With the determination to protect the constitutional freedom of speech and assembly, the U.S. Supreme Court:

  1. disregarded the feelings of Holocaust survivors and their families by allowing a march of "national socialists" (fascists) through their town;
  2. disregarded the feelings of African Americans as to the history of lynching by repeatedly striking down criminal statutes for cross-burning in front of residences of African Americans, see here and here;
  3. disregarded the feelings of mourners of fallen soldiers who died protecting this country who were confronted with hateful speech right at their loved one's funerals.

If SUCH feelings under SUCH circumstances were disregarded on 1st Amendment grounds, the mere displeasure of a judge and his wife as to a picket on a public sidewalk in front of the judge's residence, where there were no safety issues involved whatsoever (Tony Pacherille verified the address, Judge Burns' wife told him to leave, he left, the Chief of Police called, Tony Pacherille said he will not come TO the residence again, meaning on the judge's property).  

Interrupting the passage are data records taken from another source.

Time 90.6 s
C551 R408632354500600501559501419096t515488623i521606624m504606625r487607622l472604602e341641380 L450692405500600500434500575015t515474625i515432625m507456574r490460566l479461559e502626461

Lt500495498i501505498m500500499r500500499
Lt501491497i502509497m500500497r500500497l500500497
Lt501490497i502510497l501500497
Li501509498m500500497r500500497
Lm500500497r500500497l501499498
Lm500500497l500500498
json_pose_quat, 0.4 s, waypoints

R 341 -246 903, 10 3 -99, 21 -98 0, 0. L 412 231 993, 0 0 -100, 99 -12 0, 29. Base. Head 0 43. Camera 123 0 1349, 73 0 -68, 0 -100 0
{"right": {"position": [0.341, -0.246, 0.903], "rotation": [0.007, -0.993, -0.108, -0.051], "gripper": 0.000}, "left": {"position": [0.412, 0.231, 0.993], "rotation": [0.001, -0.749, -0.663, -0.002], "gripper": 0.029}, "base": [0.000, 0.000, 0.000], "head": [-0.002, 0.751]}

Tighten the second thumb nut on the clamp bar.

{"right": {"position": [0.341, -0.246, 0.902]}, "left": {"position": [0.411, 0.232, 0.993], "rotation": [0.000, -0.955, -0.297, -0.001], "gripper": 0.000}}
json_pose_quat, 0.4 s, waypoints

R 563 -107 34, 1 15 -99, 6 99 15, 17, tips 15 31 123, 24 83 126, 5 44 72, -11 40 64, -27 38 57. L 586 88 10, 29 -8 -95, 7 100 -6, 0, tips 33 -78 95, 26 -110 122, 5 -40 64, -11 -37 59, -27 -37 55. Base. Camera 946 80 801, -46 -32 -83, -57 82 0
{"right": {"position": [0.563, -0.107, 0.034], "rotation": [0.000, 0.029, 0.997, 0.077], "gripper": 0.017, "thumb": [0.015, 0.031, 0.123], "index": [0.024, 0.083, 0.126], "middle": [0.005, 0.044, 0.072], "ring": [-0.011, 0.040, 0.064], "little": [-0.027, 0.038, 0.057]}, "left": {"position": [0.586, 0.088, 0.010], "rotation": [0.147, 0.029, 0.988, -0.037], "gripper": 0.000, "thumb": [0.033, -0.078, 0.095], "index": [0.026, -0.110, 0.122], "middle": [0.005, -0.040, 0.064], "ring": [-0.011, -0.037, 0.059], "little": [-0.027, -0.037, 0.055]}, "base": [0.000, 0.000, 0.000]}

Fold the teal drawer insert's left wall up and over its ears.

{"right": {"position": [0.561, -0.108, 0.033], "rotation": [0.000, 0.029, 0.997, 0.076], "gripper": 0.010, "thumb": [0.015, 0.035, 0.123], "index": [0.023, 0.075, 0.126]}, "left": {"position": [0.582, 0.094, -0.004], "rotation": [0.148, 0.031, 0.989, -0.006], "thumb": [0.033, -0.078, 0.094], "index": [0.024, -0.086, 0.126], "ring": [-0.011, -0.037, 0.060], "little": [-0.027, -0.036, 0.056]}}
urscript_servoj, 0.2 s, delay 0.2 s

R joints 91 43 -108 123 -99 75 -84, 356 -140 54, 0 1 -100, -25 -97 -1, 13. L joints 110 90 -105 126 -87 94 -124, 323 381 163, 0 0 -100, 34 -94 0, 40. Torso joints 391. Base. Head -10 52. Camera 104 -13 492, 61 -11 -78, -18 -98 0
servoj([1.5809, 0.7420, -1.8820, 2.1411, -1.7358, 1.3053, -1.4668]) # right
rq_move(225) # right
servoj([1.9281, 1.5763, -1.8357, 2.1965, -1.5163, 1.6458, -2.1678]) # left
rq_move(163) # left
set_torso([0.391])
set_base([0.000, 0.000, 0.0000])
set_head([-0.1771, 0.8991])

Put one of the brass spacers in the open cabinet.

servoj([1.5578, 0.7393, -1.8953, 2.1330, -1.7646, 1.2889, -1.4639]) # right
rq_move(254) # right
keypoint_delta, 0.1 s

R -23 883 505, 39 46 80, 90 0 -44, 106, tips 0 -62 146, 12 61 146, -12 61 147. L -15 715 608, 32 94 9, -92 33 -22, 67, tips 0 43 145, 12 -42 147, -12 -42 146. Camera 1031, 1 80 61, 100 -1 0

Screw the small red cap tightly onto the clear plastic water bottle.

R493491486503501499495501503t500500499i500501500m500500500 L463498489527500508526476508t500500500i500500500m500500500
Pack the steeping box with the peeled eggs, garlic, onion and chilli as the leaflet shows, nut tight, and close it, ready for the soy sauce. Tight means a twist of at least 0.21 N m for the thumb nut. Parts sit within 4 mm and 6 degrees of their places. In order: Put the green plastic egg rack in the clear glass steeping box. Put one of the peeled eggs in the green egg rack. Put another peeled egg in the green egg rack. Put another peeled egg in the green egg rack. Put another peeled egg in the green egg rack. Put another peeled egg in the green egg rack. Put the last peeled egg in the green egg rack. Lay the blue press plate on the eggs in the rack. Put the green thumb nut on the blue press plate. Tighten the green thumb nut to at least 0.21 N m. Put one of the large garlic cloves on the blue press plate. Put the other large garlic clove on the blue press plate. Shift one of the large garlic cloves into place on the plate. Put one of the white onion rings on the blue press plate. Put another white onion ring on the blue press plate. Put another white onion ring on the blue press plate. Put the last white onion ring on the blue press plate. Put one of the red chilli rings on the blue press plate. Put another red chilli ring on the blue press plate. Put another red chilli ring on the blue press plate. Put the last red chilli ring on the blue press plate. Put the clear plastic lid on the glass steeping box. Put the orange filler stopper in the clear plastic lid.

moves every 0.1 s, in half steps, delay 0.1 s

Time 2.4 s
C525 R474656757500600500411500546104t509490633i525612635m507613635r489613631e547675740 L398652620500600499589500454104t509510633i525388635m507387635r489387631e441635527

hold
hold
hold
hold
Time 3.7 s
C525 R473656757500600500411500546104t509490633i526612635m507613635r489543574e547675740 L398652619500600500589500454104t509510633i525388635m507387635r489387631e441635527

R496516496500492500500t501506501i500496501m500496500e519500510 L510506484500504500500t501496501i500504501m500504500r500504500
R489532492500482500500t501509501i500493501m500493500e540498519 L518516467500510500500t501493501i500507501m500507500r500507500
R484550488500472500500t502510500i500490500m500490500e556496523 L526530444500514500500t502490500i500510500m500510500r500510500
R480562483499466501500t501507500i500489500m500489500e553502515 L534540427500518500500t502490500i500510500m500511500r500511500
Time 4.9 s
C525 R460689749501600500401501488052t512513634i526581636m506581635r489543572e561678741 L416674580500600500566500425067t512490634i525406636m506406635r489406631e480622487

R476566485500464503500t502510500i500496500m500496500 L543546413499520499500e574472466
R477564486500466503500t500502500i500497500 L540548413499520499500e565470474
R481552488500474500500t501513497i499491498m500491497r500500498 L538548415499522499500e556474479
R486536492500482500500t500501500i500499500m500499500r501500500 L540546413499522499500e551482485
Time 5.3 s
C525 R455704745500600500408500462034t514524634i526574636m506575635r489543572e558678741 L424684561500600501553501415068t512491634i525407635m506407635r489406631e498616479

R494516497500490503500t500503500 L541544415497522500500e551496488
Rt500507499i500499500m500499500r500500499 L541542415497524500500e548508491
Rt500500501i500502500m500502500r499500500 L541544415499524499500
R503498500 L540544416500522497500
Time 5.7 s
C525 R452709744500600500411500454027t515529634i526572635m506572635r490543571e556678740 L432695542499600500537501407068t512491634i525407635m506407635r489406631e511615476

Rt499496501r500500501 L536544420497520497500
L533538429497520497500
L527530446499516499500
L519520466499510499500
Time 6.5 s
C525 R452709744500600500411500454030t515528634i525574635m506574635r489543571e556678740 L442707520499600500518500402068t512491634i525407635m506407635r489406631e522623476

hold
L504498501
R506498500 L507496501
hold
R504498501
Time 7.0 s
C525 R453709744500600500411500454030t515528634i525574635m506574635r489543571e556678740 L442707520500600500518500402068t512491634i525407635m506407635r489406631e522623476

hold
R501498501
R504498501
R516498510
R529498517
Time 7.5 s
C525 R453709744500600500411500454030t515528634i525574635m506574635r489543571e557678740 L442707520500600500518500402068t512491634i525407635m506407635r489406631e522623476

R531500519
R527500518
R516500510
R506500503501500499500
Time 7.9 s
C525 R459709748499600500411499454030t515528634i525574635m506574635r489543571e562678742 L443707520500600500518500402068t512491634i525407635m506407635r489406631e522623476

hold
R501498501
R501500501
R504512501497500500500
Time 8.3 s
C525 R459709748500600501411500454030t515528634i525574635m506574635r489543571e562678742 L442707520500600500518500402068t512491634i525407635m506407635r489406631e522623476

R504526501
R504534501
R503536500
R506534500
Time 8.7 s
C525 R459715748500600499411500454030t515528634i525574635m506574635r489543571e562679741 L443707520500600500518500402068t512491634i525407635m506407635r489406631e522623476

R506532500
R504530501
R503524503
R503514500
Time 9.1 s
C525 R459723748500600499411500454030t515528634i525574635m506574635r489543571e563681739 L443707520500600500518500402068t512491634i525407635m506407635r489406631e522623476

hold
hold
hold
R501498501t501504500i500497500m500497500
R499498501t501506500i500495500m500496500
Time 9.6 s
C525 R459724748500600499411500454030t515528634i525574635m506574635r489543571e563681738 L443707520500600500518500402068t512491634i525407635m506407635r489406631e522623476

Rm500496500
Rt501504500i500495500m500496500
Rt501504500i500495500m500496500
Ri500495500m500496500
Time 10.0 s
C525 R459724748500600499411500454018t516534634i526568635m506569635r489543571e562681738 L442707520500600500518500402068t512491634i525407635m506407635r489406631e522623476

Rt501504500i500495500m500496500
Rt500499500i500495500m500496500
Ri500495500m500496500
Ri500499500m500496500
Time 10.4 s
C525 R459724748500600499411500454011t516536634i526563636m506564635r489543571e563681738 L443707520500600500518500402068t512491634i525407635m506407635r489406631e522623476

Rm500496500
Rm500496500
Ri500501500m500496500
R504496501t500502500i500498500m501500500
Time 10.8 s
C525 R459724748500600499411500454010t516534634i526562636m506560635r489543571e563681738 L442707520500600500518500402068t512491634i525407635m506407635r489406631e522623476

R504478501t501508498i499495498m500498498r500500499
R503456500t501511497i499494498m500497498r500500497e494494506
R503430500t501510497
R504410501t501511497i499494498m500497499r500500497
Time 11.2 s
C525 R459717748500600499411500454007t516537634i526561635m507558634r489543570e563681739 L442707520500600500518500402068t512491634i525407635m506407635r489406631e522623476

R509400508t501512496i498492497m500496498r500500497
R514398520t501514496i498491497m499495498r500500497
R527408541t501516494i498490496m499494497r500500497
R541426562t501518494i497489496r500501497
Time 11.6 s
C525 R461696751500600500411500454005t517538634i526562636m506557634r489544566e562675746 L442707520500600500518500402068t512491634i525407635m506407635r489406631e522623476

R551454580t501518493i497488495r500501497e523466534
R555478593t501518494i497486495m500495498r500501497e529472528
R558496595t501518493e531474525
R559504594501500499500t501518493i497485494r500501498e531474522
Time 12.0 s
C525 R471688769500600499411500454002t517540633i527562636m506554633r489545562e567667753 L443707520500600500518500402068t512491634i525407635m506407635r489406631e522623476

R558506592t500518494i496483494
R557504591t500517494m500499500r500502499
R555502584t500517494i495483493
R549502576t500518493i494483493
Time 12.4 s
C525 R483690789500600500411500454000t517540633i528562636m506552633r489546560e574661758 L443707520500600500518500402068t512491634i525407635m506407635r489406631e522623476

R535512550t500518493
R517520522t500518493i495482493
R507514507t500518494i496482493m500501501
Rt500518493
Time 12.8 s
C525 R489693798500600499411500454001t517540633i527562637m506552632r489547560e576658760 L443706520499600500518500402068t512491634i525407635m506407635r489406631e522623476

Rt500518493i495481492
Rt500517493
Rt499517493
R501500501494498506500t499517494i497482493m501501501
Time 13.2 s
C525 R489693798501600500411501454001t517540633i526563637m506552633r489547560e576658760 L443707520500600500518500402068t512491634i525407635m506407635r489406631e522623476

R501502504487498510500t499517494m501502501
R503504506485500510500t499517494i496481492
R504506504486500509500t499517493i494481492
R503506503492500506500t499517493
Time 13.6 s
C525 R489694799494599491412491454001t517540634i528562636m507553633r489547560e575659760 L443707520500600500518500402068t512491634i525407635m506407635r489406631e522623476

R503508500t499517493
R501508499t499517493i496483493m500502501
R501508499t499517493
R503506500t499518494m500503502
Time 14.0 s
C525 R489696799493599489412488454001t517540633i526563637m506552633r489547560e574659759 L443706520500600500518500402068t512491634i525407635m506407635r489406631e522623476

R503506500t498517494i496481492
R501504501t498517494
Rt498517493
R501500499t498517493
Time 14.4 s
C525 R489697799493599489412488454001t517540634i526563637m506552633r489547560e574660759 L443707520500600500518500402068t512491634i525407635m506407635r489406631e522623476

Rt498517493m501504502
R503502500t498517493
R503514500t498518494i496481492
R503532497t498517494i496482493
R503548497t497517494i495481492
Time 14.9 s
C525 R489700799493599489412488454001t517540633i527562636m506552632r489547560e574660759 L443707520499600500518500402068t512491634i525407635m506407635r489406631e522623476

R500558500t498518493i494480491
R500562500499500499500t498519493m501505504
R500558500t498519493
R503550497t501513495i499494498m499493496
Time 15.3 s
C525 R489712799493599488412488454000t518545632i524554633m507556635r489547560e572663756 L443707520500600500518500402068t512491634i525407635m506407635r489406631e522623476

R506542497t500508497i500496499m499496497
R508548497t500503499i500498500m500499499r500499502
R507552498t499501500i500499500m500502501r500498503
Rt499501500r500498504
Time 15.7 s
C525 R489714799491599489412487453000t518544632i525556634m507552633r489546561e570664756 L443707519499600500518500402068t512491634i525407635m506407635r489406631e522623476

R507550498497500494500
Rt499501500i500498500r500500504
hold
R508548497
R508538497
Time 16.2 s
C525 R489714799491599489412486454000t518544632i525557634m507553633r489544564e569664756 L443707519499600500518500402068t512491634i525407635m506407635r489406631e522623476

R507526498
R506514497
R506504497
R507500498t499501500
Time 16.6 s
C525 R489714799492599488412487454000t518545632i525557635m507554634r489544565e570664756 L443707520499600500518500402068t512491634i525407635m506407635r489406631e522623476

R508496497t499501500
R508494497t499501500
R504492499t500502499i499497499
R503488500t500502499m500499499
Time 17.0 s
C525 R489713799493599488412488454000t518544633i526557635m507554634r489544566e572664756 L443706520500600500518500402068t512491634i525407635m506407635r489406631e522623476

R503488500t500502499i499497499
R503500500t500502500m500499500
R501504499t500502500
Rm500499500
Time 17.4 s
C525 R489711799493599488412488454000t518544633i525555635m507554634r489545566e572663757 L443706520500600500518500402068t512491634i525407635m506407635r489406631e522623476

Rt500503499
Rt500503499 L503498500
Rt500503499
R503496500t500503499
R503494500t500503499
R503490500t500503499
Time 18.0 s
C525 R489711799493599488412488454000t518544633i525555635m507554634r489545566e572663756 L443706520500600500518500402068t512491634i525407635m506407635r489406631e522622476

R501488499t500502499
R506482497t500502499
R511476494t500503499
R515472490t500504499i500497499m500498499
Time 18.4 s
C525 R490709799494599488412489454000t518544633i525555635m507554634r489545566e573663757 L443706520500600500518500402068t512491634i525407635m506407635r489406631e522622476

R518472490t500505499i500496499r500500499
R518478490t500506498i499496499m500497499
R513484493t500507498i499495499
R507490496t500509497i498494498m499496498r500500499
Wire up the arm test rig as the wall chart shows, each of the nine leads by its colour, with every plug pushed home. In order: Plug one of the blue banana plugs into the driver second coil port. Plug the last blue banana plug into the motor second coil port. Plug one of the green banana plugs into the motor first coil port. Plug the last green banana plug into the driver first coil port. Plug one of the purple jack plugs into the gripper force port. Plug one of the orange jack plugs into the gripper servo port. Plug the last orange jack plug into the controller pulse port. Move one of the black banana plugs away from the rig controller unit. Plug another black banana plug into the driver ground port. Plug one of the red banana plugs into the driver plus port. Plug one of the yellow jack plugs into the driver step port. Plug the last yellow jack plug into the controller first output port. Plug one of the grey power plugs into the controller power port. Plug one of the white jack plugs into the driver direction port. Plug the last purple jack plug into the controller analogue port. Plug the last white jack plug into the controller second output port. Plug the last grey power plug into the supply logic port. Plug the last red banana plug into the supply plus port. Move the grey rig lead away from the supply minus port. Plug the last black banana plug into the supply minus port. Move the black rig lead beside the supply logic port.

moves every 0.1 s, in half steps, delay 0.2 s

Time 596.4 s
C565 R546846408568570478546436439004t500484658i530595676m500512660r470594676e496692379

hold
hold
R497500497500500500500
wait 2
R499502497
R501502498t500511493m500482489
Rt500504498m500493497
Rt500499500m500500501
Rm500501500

Tony Pacherille could still walk the public street where the Judge's house was located.  As a taxpayer, Tony Pacherille was paying for upkeep of that street and was entitled to walk it.

There is nothing more protected as political protest in front of a residence of a public official.  

To any reasonable observer, it would be clear that Holocaust survivors would feel threatened by a march of fascists through their town.

To any reasonable observer, it would be clear that an African American family would be more than alarmed and threatened by a burning cross on their lawn - and, by the way, their lawn was PRIVATE property, so a trespass was involved, too.

Here, Tony Pacherille planned a peaceful picketing outside a judge's residence on a public sidewalk.

If there are no safety issues involved - and in Tony Pacherille's case there were none, as the criminal court subsequently concluded - such a protest should have been allowed.

So, restrictions imposed on Tony Pacherille's right to demonstrate in front of Judge Burns' home were clearly unconstitutional, and imposing such restrictions was abuse of power - both on the side of the police and city authorities, and on behalf of Judge Burns who sought such restrictions, knowing (as a judge who was sworn to protect the U.S. Constitution) that such restrictions are in violation of the 1st Amendment right to free speech and free association.